Ratio are just figure, without any supported explanation, calculation and definition. Ratio take into account only financial perspective, other factors affecting the performance of the company are not taken into consideration. The ratios losses their importance over a period of years due to factors such as inflation. Let's discuss each of the above problems separately 1 Loss making Companies, even if a small limited company is incurring losses, it does not mean necessarily that the company is worthless, the owners of small business run the company for many other reasons other than. Such small companies do not intend to grow into larger companies as they are working just to maintain their particular life style. In the case of a public listed company, a loss may leave an adverse impact on its long term growth and investor, every company in order to survive in the long run need to be profitable (Reid and Smith, 2000).

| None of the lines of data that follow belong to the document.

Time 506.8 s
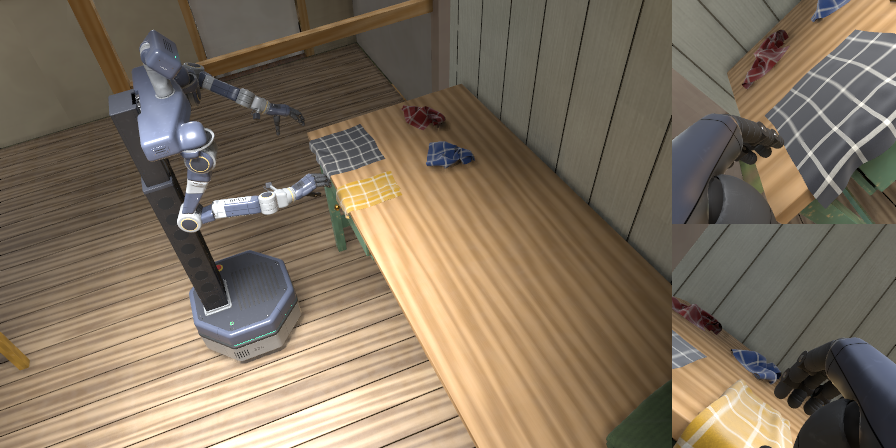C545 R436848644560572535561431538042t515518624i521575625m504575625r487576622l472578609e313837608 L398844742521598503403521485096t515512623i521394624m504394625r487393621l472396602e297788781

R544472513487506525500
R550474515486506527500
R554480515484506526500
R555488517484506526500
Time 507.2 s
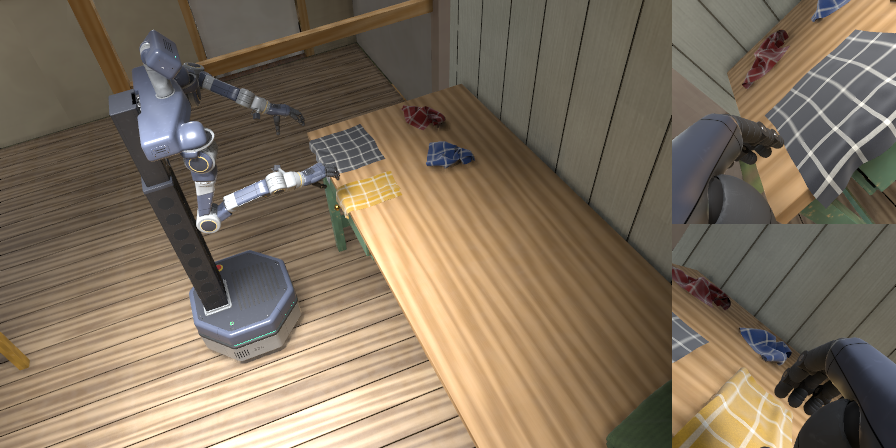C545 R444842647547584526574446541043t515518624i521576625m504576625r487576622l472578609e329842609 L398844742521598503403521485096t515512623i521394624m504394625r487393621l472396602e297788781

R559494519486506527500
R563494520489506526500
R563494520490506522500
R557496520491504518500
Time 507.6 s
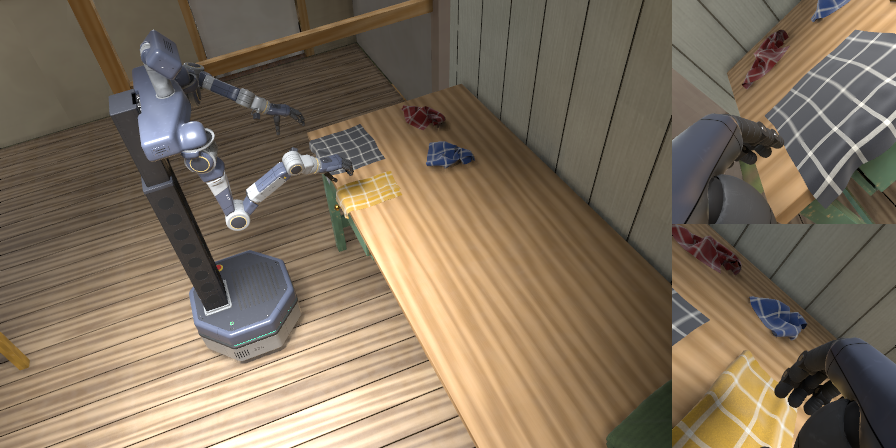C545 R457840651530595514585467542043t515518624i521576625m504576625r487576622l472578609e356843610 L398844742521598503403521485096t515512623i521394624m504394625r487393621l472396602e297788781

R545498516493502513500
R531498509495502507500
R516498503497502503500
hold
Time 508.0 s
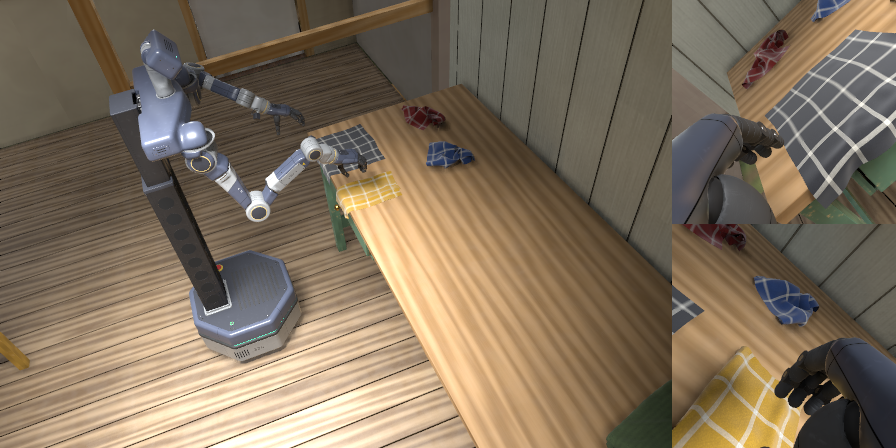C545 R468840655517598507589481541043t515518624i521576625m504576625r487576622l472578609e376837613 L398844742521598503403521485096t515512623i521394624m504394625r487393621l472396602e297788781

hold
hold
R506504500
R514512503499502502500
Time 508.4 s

Ratio, analysis, assignment, help
Critically discuss the the limitations of using the financial Ratio analysis. Financial Ratios are ratios computed by the mangers to evaluate the performance, progress and achievements of the company with other companies in the same industry. Financial ratios also help the investors, creditors, lenders, analyst and managers in critically analysing an investment opportunity and credit decisions. The ratios compare the risk and return of a firm with that of other firms, thus ratio analysis support inter firm comparison. Sondhi and dov fried, The Analysis and Use of Financial Statements, 3rd edn, wiley, 2003.111). A lot of research done in the past has shown that the performance of enterprises especially small and medium wallpaper sized enterprises can be evaluated through the use of financial ratios. This report is aimed at showing the use of financial ratios is not the best method of evaluation performance of companies due to the inherent limitations of ratio analysis. Drawbacks in using ratio analysis, when one uses the accounting and financial ratios as a method of assessing company's performance face the following problems: In case of a loss generating company, the ratios seem meaningless. The financial ratio are not uniform. There is no standard of ratios, there is no single definition of a correct ratio. The ratio can be manipulated easily according to the requirements of the presenter.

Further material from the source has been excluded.